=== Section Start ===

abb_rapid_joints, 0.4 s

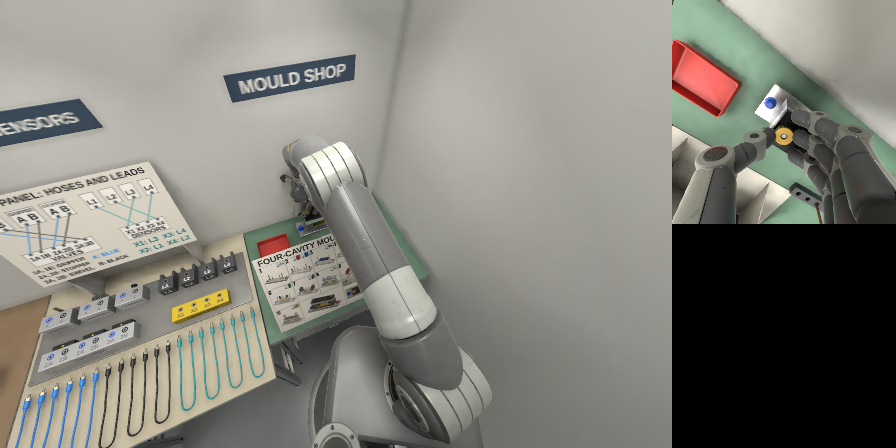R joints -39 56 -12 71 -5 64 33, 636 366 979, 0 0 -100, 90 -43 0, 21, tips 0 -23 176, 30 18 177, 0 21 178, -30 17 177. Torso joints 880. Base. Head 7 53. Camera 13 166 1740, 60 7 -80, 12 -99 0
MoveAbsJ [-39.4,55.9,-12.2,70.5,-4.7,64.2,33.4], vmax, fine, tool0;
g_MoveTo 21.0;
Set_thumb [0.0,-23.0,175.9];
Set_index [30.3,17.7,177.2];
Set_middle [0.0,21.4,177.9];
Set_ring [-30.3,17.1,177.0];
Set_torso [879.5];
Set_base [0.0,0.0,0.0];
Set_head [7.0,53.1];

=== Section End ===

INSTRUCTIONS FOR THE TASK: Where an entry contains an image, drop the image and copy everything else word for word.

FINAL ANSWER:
abb_rapid_joints, 0.4 s

R joints -39 56 -12 71 -5 64 33, 636 366 979, 0 0 -100, 90 -43 0, 21, tips 0 -23 176, 30 18 177, 0 21 178, -30 17 177. Torso joints 880. Base. Head 7 53. Camera 13 166 1740, 60 7 -80, 12 -99 0
MoveAbsJ [-39.4,55.9,-12.2,70.5,-4.7,64.2,33.4], vmax, fine, tool0;
g_MoveTo 21.0;
Set_thumb [0.0,-23.0,175.9];
Set_index [30.3,17.7,177.2];
Set_middle [0.0,21.4,177.9];
Set_ring [-30.3,17.1,177.0];
Set_torso [879.5];
Set_base [0.0,0.0,0.0];
Set_head [7.0,53.1];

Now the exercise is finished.